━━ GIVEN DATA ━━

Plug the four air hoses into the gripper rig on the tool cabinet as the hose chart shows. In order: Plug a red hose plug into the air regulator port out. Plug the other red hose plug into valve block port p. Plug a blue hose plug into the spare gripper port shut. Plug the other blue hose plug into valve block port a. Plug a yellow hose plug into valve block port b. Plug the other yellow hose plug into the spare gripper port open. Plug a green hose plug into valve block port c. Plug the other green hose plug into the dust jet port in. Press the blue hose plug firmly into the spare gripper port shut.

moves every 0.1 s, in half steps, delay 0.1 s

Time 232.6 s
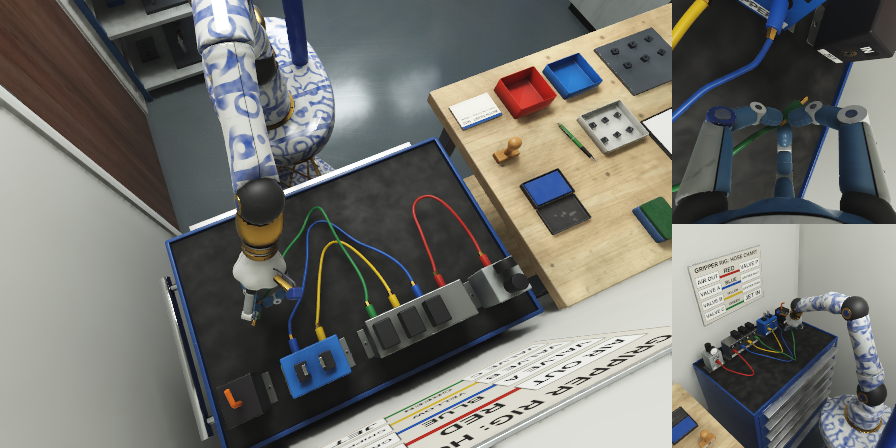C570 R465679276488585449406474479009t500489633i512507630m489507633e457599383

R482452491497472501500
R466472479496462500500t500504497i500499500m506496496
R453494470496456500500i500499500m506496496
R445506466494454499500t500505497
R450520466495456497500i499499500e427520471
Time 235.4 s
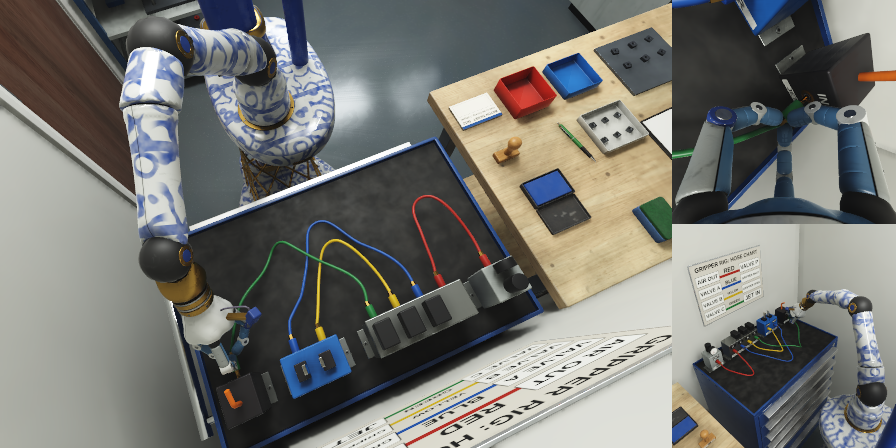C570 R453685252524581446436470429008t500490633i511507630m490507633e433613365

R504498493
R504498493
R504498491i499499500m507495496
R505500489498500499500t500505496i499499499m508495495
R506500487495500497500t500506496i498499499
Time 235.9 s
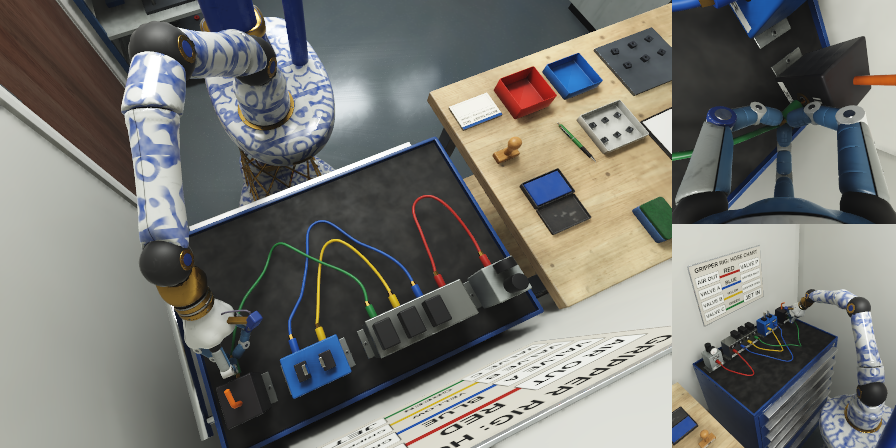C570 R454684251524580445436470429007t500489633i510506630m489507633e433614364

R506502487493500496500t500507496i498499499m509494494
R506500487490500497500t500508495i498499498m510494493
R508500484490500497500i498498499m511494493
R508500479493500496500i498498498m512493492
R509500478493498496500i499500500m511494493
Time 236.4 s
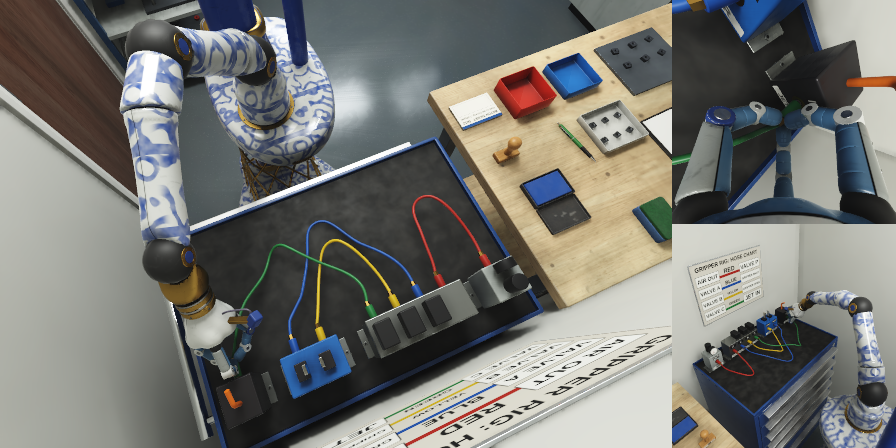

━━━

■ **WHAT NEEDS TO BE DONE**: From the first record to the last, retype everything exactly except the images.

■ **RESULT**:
Plug the four air hoses into the gripper rig on the tool cabinet as the hose chart shows. In order: Plug a red hose plug into the air regulator port out. Plug the other red hose plug into valve block port p. Plug a blue hose plug into the spare gripper port shut. Plug the other blue hose plug into valve block port a. Plug a yellow hose plug into valve block port b. Plug the other yellow hose plug into the spare gripper port open. Plug a green hose plug into valve block port c. Plug the other green hose plug into the dust jet port in. Press the blue hose plug firmly into the spare gripper port shut.

moves every 0.1 s, in half steps, delay 0.1 s

Time 232.6 s
C570 R465679276488585449406474479009t500489633i512507630m489507633e457599383

R482452491497472501500
R466472479496462500500t500504497i500499500m506496496
R453494470496456500500i500499500m506496496
R445506466494454499500t500505497
R450520466495456497500i499499500e427520471
Time 235.4 s
C570 R453685252524581446436470429008t500490633i511507630m490507633e433613365

R504498493
R504498493
R504498491i499499500m507495496
R505500489498500499500t500505496i499499499m508495495
R506500487495500497500t500506496i498499499
Time 235.9 s
C570 R454684251524580445436470429007t500489633i510506630m489507633e433614364

R506502487493500496500t500507496i498499499m509494494
R506500487490500497500t500508495i498499498m510494493
R508500484490500497500i498498499m511494493
R508500479493500496500i498498498m512493492
R509500478493498496500i499500500m511494493
Time 236.4 s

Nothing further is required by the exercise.